The #MeToo Secret I Didn’t Want To Admit: My Husband Raped Me
My son had us listening to the KidsBop version of Katy Perry’s “Roar” on repeat all week. I’d been singing along for days, “You held me down, but I got up…” before it hit me: This song is my anthem.
He held me down (and I couldn’t get up). But then I did – I got up. I am up. I went from zero, to my own hero.
I initiated a divorce with my ex for a million reasons. He never followed through on his promises. He made a few big parenting mistakes I had a hard time looking past. He made my life harder instead of easier. When things were bad, we brought each other down instead of up. Our sex life was terrible. We didn’t make a good team. We had simply grown apart.
But once I stopped biting my tongue and holding my breath, once he was gone and I was on my own, I realized just how bad the dark parts had been. Our sex life wasn’t just terrible; my husband had been raping me. For years, I think.
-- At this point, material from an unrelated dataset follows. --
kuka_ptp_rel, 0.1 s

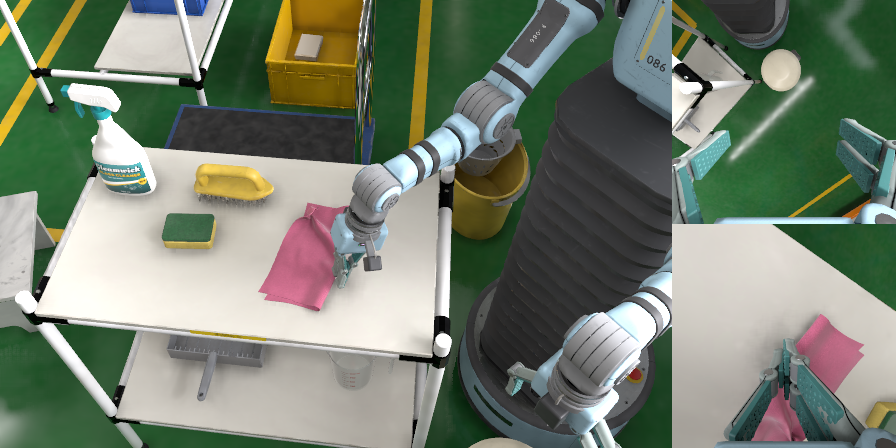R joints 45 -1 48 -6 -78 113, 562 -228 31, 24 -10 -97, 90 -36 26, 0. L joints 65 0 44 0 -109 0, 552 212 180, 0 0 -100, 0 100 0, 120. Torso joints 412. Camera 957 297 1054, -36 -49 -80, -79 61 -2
I can only say “I think” because while the memories of the dark moments are crystal clear, I can’t say when the rapes happened or how many there were. But I know they did happen…
I would wake up and he would be on top of me, inside of me.
I’d be disoriented as I came out of a deep sleep. I would say “no” and “stop” and “I don’t want this,” but he would continue.
I would try to push all 215 lbs. of him off of me. Sometimes I would manage to get myself out from under him and snap him into his senses, getting him to stop.
But often I wouldn’t.
I would verbally and physically protest, but he would continue, his weight winning out over mine. Sometimes I would give up fighting and just lay motionless, willing him to finish quickly.
In the morning, I would say to him, “You can’t do that to me. It’s not okay. You have to stop doing this to me.”
And he would say, “I know. I’m sorry. I don’t know what happened. I think I must have been asleep or something. I’m so sorry.”
And it wouldn’t happen again… for a while. But then it would. And I would protest. And he would apologize in the morning.
Until one night he pushed me past the breaking point.
(Get ready ‘cause I’ve had enough / I see it all, I see it now.)
When I woke up and he was on top of me, inside of me, I yelled, “NO!” And with all of my might I squirmed and twisted and got out from under him and propelled myself first up and then down into his chest, elbow first.
“OWWWW!!!!” He yelled. “What the FUCK was that?!? What’s wrong with you.”
And I quite calmly said, “That is how much I mean it when I say, NO! You CAN’T DO THIS TO ME ANYMORE. IT IS NOT OKAY. I have been telling you it’s not okay for a long time. This has to STOP.”
And it never happened again.
He never “accidentally” started having sex with me while I was sleeping again because it was never an accident. It was rape. Marital rape is rape.
I said, “No!” I said, “Stop!” I used my body (sometimes successfully) to forcefully make him stop. Married or not, he raped me.
The night I ended the vicious rape cycle was at least a year and a half before I told him I wanted a divorce, two and a half years before I was able to label what happened as rape.
Only I can’t roar. I can’t throw the word “rape” in his face and make him confront the horror of what he did to me. I can’t roar because everything I’m doing, everything I’ve done since I put a stop to the middle-of-the-night rapes has been to protect and care for our son. Confronting him now would ruin the delicate co-parenting balance we’ve created.
I didn’t get to grow up with a dad. I want my son to know his, however flawed he might be. I want him to make his own judgments about him, form his own relationship with him.
I keep choosing to take the high road. The road that will let my son have two parents.
But there’s a cost to this path, this silence. My ex could hurt someone else. In my attempt to protect my son, I leave open the door to further abuse. So I have an imperfect plan: I will tell my side of the story to my ex when he becomes seriously involved with someone else. I will tell him he raped me in the hopes that this label makes him face the gravity of what he did. And if there’s ever even a whisper of evidence that he’s abusing someone else then I will ROAR. Loudly and clearly.
For now, my roaring is me living my best life. It’s raising a son who has empathy and respect for all people. Who is loving and kind. Who understands and respects the importance of consent. That’s my path to tearing down the patriarchy.
You hear my voice? You hear that sound? Like thunder, gonna shake the ground.